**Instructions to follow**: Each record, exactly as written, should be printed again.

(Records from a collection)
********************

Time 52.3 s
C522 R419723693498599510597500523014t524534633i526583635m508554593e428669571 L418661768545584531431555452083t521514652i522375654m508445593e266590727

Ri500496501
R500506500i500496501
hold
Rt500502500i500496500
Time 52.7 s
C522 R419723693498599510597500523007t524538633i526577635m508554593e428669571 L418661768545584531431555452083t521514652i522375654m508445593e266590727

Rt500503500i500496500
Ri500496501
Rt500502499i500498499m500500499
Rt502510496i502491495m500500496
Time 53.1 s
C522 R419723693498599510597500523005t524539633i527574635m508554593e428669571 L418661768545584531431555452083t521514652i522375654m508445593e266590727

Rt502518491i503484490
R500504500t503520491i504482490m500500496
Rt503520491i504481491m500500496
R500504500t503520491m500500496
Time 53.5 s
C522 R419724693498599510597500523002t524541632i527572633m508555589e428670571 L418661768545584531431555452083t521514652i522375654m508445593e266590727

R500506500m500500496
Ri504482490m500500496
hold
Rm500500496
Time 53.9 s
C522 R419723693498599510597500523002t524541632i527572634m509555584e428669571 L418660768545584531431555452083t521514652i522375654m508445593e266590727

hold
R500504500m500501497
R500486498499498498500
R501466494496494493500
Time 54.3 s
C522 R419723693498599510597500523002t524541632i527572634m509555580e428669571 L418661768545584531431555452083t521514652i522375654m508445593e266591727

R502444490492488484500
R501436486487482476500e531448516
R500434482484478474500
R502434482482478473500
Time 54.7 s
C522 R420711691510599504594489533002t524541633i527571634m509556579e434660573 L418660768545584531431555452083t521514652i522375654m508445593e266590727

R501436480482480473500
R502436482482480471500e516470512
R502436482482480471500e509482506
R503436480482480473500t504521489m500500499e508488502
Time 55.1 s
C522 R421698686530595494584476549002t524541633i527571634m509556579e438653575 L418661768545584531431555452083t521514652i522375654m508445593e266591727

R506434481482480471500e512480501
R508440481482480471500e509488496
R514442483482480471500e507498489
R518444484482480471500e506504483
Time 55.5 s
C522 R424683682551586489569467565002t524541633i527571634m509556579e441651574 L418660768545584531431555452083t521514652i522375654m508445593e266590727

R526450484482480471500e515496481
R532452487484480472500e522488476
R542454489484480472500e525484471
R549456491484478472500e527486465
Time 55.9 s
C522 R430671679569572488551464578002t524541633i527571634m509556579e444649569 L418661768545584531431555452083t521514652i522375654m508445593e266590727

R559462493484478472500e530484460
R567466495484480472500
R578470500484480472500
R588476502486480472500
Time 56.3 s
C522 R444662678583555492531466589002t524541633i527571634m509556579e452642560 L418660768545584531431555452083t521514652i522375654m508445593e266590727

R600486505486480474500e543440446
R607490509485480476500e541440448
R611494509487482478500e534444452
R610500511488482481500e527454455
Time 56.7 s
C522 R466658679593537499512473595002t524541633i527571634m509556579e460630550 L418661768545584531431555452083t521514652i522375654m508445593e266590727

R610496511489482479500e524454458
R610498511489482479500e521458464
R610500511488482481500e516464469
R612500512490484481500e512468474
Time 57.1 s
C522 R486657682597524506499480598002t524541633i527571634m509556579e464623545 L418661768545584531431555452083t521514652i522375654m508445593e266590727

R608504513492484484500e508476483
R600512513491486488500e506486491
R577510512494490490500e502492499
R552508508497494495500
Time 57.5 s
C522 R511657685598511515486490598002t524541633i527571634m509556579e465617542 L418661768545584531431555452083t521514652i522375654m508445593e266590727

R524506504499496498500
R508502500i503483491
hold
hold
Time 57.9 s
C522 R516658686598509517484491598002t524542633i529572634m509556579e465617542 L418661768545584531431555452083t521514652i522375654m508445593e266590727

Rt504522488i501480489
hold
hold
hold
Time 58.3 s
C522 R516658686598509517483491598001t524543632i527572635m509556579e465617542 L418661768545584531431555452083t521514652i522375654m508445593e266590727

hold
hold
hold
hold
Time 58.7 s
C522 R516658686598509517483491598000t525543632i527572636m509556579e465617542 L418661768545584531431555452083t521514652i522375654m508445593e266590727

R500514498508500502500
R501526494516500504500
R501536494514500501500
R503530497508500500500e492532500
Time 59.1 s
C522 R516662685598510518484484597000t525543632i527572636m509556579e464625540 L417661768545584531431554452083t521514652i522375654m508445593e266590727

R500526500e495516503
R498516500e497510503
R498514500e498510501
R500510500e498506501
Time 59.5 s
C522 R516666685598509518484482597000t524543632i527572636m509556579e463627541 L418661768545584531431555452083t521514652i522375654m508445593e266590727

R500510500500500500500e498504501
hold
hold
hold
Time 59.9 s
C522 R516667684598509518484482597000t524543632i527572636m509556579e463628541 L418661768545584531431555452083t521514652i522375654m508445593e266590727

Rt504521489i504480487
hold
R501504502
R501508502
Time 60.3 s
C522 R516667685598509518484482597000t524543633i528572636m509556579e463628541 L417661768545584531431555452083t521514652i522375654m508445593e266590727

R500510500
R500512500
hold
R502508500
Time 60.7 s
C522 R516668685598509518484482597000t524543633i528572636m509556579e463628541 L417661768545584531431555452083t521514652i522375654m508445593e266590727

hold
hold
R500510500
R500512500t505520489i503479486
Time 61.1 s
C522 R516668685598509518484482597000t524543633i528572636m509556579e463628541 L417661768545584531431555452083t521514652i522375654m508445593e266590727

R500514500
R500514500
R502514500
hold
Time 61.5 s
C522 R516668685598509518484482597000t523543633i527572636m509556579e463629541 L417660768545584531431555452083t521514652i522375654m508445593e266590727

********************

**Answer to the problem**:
Time 52.3 s
C522 R419723693498599510597500523014t524534633i526583635m508554593e428669571 L418661768545584531431555452083t521514652i522375654m508445593e266590727

Ri500496501
R500506500i500496501
hold
Rt500502500i500496500
Time 52.7 s
C522 R419723693498599510597500523007t524538633i526577635m508554593e428669571 L418661768545584531431555452083t521514652i522375654m508445593e266590727

Rt500503500i500496500
Ri500496501
Rt500502499i500498499m500500499
Rt502510496i502491495m500500496
Time 53.1 s
C522 R419723693498599510597500523005t524539633i527574635m508554593e428669571 L418661768545584531431555452083t521514652i522375654m508445593e266590727

Rt502518491i503484490
R500504500t503520491i504482490m500500496
Rt503520491i504481491m500500496
R500504500t503520491m500500496
Time 53.5 s
C522 R419724693498599510597500523002t524541632i527572633m508555589e428670571 L418661768545584531431555452083t521514652i522375654m508445593e266590727

R500506500m500500496
Ri504482490m500500496
hold
Rm500500496
Time 53.9 s
C522 R419723693498599510597500523002t524541632i527572634m509555584e428669571 L418660768545584531431555452083t521514652i522375654m508445593e266590727

hold
R500504500m500501497
R500486498499498498500
R501466494496494493500
Time 54.3 s
C522 R419723693498599510597500523002t524541632i527572634m509555580e428669571 L418661768545584531431555452083t521514652i522375654m508445593e266591727

R502444490492488484500
R501436486487482476500e531448516
R500434482484478474500
R502434482482478473500
Time 54.7 s
C522 R420711691510599504594489533002t524541633i527571634m509556579e434660573 L418660768545584531431555452083t521514652i522375654m508445593e266590727

R501436480482480473500
R502436482482480471500e516470512
R502436482482480471500e509482506
R503436480482480473500t504521489m500500499e508488502
Time 55.1 s
C522 R421698686530595494584476549002t524541633i527571634m509556579e438653575 L418661768545584531431555452083t521514652i522375654m508445593e266591727

R506434481482480471500e512480501
R508440481482480471500e509488496
R514442483482480471500e507498489
R518444484482480471500e506504483
Time 55.5 s
C522 R424683682551586489569467565002t524541633i527571634m509556579e441651574 L418660768545584531431555452083t521514652i522375654m508445593e266590727

R526450484482480471500e515496481
R532452487484480472500e522488476
R542454489484480472500e525484471
R549456491484478472500e527486465
Time 55.9 s
C522 R430671679569572488551464578002t524541633i527571634m509556579e444649569 L418661768545584531431555452083t521514652i522375654m508445593e266590727

R559462493484478472500e530484460
R567466495484480472500
R578470500484480472500
R588476502486480472500
Time 56.3 s
C522 R444662678583555492531466589002t524541633i527571634m509556579e452642560 L418660768545584531431555452083t521514652i522375654m508445593e266590727

R600486505486480474500e543440446
R607490509485480476500e541440448
R611494509487482478500e534444452
R610500511488482481500e527454455
Time 56.7 s
C522 R466658679593537499512473595002t524541633i527571634m509556579e460630550 L418661768545584531431555452083t521514652i522375654m508445593e266590727

R610496511489482479500e524454458
R610498511489482479500e521458464
R610500511488482481500e516464469
R612500512490484481500e512468474
Time 57.1 s
C522 R486657682597524506499480598002t524541633i527571634m509556579e464623545 L418661768545584531431555452083t521514652i522375654m508445593e266590727

R608504513492484484500e508476483
R600512513491486488500e506486491
R577510512494490490500e502492499
R552508508497494495500
Time 57.5 s
C522 R511657685598511515486490598002t524541633i527571634m509556579e465617542 L418661768545584531431555452083t521514652i522375654m508445593e266590727

R524506504499496498500
R508502500i503483491
hold
hold
Time 57.9 s
C522 R516658686598509517484491598002t524542633i529572634m509556579e465617542 L418661768545584531431555452083t521514652i522375654m508445593e266590727

Rt504522488i501480489
hold
hold
hold
Time 58.3 s
C522 R516658686598509517483491598001t524543632i527572635m509556579e465617542 L418661768545584531431555452083t521514652i522375654m508445593e266590727

hold
hold
hold
hold
Time 58.7 s
C522 R516658686598509517483491598000t525543632i527572636m509556579e465617542 L418661768545584531431555452083t521514652i522375654m508445593e266590727

R500514498508500502500
R501526494516500504500
R501536494514500501500
R503530497508500500500e492532500
Time 59.1 s
C522 R516662685598510518484484597000t525543632i527572636m509556579e464625540 L417661768545584531431554452083t521514652i522375654m508445593e266590727

R500526500e495516503
R498516500e497510503
R498514500e498510501
R500510500e498506501
Time 59.5 s
C522 R516666685598509518484482597000t524543632i527572636m509556579e463627541 L418661768545584531431555452083t521514652i522375654m508445593e266590727

R500510500500500500500e498504501
hold
hold
hold
Time 59.9 s
C522 R516667684598509518484482597000t524543632i527572636m509556579e463628541 L418661768545584531431555452083t521514652i522375654m508445593e266590727

Rt504521489i504480487
hold
R501504502
R501508502
Time 60.3 s
C522 R516667685598509518484482597000t524543633i528572636m509556579e463628541 L417661768545584531431555452083t521514652i522375654m508445593e266590727

R500510500
R500512500
hold
R502508500
Time 60.7 s
C522 R516668685598509518484482597000t524543633i528572636m509556579e463628541 L417661768545584531431555452083t521514652i522375654m508445593e266590727

hold
hold
R500510500
R500512500t505520489i503479486
Time 61.1 s
C522 R516668685598509518484482597000t524543633i528572636m509556579e463628541 L417661768545584531431555452083t521514652i522375654m508445593e266590727

R500514500
R500514500
R502514500
hold
Time 61.5 s
C522 R516668685598509518484482597000t523543633i527572636m509556579e463629541 L417660768545584531431555452083t521514652i522375654m508445593e266590727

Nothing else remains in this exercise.